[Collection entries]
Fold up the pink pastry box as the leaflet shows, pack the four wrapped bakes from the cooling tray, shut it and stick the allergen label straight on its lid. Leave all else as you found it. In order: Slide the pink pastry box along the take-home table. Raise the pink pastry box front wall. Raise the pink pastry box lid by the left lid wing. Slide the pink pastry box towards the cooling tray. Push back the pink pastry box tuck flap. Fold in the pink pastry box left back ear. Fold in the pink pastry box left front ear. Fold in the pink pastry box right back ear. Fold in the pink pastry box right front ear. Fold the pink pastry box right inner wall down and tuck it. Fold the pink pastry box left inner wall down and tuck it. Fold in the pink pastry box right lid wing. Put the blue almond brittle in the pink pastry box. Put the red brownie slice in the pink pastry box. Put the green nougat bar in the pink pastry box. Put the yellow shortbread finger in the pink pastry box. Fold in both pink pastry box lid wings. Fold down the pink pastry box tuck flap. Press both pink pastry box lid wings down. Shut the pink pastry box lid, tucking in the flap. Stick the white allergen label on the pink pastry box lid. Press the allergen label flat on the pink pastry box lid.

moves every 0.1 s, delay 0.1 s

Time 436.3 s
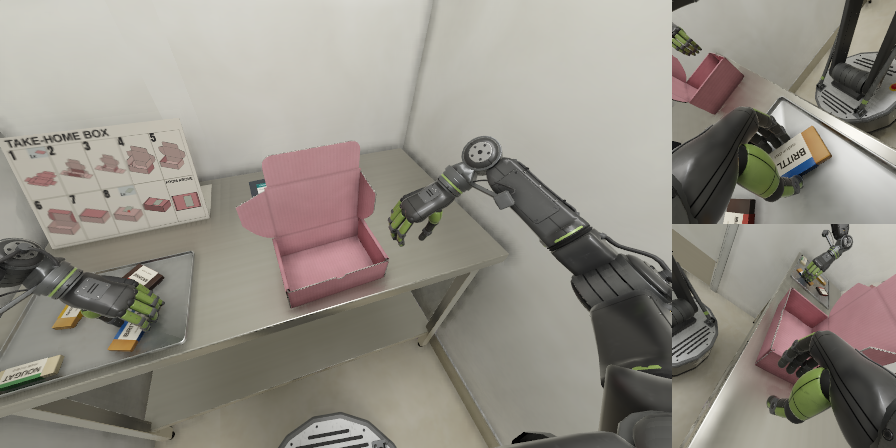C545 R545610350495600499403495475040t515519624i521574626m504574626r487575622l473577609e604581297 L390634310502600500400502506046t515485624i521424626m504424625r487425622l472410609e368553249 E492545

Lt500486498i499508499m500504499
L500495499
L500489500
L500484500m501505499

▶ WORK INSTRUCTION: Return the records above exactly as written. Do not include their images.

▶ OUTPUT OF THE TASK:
Fold up the pink pastry box as the leaflet shows, pack the four wrapped bakes from the cooling tray, shut it and stick the allergen label straight on its lid. Leave all else as you found it. In order: Slide the pink pastry box along the take-home table. Raise the pink pastry box front wall. Raise the pink pastry box lid by the left lid wing. Slide the pink pastry box towards the cooling tray. Push back the pink pastry box tuck flap. Fold in the pink pastry box left back ear. Fold in the pink pastry box left front ear. Fold in the pink pastry box right back ear. Fold in the pink pastry box right front ear. Fold the pink pastry box right inner wall down and tuck it. Fold the pink pastry box left inner wall down and tuck it. Fold in the pink pastry box right lid wing. Put the blue almond brittle in the pink pastry box. Put the red brownie slice in the pink pastry box. Put the green nougat bar in the pink pastry box. Put the yellow shortbread finger in the pink pastry box. Fold in both pink pastry box lid wings. Fold down the pink pastry box tuck flap. Press both pink pastry box lid wings down. Shut the pink pastry box lid, tucking in the flap. Stick the white allergen label on the pink pastry box lid. Press the allergen label flat on the pink pastry box lid.

moves every 0.1 s, delay 0.1 s

Time 436.3 s
C545 R545610350495600499403495475040t515519624i521574626m504574626r487575622l473577609e604581297 L390634310502600500400502506046t515485624i521424626m504424625r487425622l472410609e368553249 E492545

Lt500486498i499508499m500504499
L500495499
L500489500
L500484500m501505499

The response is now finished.